Cultura
A carta deixada por Antonio Cicero antes da morte assistida na Suíça
Diagnosticado com Alzheimer, o escritor enviou a correspondência a pessoas a quem tratou como “os amigos mais íntimos”


Em um texto comovente, o escritor e filósofo Antonio Cicero se despediu de amigos próximos antes de passar por um procedimento de eutanásia na Suíça nesta quarta-feira 23. “Espero ter vivido com dignidade e espero morrer com dignidade”, escreveu.
Diagnosticado com Alzheimer, Cicero enviou a correspondência a pessoas a quem tratou como “os amigos mais íntimos”, e disse que não reconhecia outras pessoas. No texto, lamentou que não conseguia escrever “bons poemas nem bons ensaios de filosofia”, e que não conseguia se concentrar para ler, “a coisa que eu mais gostava no mundo”.
“Apesar de tudo isso, ainda estou lúcido bastante para reconhecer minha terrível situação”, disse na carta, que pode ser lida na íntegra no fim deste texto. “Pois bem, como sou ateu desde a adolescência, tenho consciência de que quem decide se minha vida vale a pena ou não sou eu mesmo”.
Há 16 anos, em uma coluna na Folha de S.Paulo, o escritor abordou o tema de forma incisiva. “Os defensores da eutanásia são, por vezes, acusados de integrar uma ‘cultura da morte’. Trata-se de uma confusão lamentável e deliberada”, escreveu.
“A morte é, na prática, o processo de morrer. Esse processo pode ser rápido ou demorado. O direito à eutanásia é o direito de quem está morrendo de abreviar esse processo, caso ele se torne excessivamente penoso. Abreviar a morte é torná-la mais breve, menos dolorosa. Seria mais justo, portanto, dizer que aqueles que impõem a todos a morte mais prolongada e pesada é que pertencem à verdadeira ‘cultura da morte’”, concluiu.
Confira a íntegra da carta escrita por Antonio Cicero:
“Queridos amigos,
Encontro-me na Suíça, prestes a praticar eutanásia. O que ocorre é que minha vida se tornou insuportável. Estou sofrendo de Alzheimer.

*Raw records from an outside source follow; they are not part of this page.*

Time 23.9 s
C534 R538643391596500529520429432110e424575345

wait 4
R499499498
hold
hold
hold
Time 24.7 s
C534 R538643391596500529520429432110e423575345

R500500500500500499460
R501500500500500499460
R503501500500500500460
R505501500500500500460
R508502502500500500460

Assim, não me lembro sequer de algumas coisas que ocorreram não apenas no passado remoto, mas mesmo de coisas que ocorreram ontem.
Exceto os amigos mais íntimos, como vocês, não mais reconheço muitas pessoas que encontro na rua e com as quais já convivi.

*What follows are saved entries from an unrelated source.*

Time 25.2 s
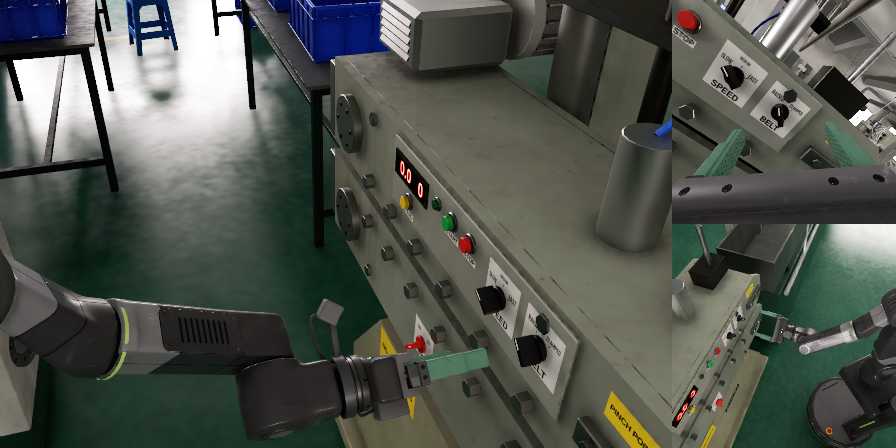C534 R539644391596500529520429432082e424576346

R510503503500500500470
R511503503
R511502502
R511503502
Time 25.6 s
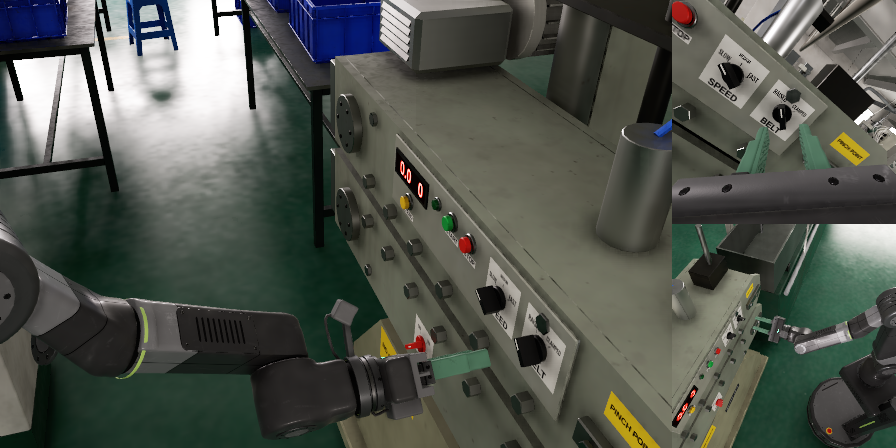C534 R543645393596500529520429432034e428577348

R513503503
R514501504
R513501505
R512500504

Não consigo mais escrever bons poemas nem bons ensaios de filosofia.
Não consigo me concentrar nem mesmo para ler, que era a coisa de que eu mais gostava no mundo.
Apesar de tudo isso, ainda estou lúcido bastante para reconhecer minha terrível situação.

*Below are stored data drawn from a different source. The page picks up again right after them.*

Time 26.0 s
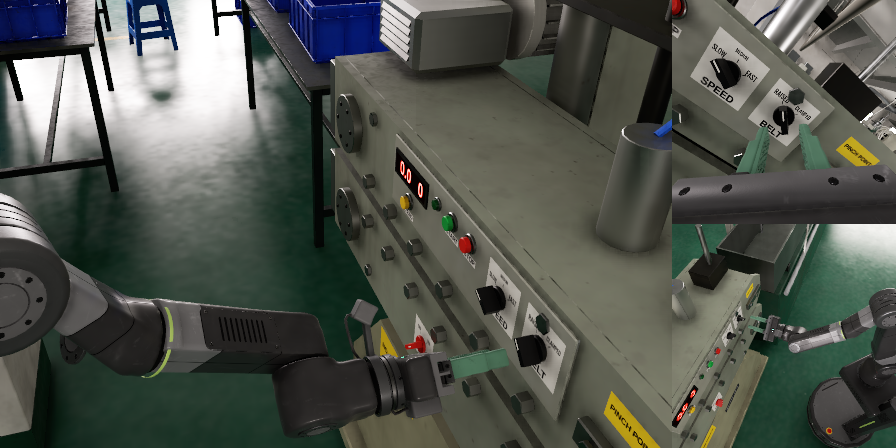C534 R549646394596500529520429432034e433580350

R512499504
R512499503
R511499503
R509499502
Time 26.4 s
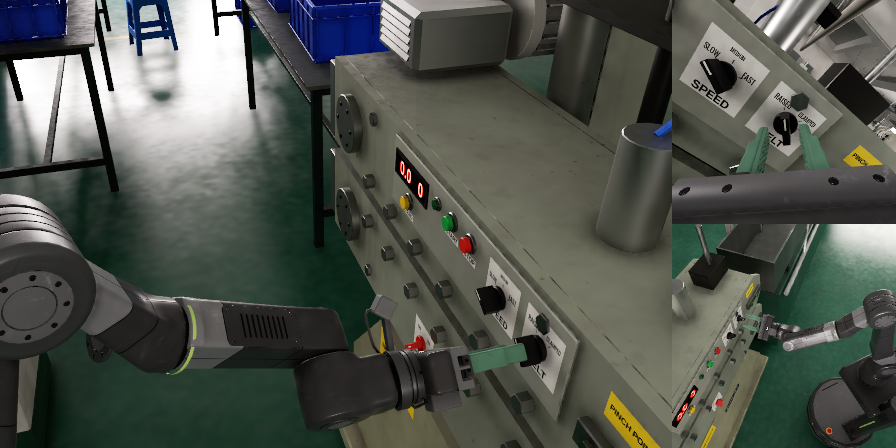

A convivência com vocês, meus amigos, era uma das coisas – senão a coisa – mais importante da minha vida. Hoje, do jeito em que me encontro, fico até com vergonha de reencontrá-los.
Pois bem, como sou ateu desde a adolescência, tenho consciência de que quem decide se minha vida vale a pena ou não sou eu mesmo.
Espero ter vivido com dignidade e espero morrer com dignidade.
Eu os amo muito e lhes envio muitos beijos e abraços!”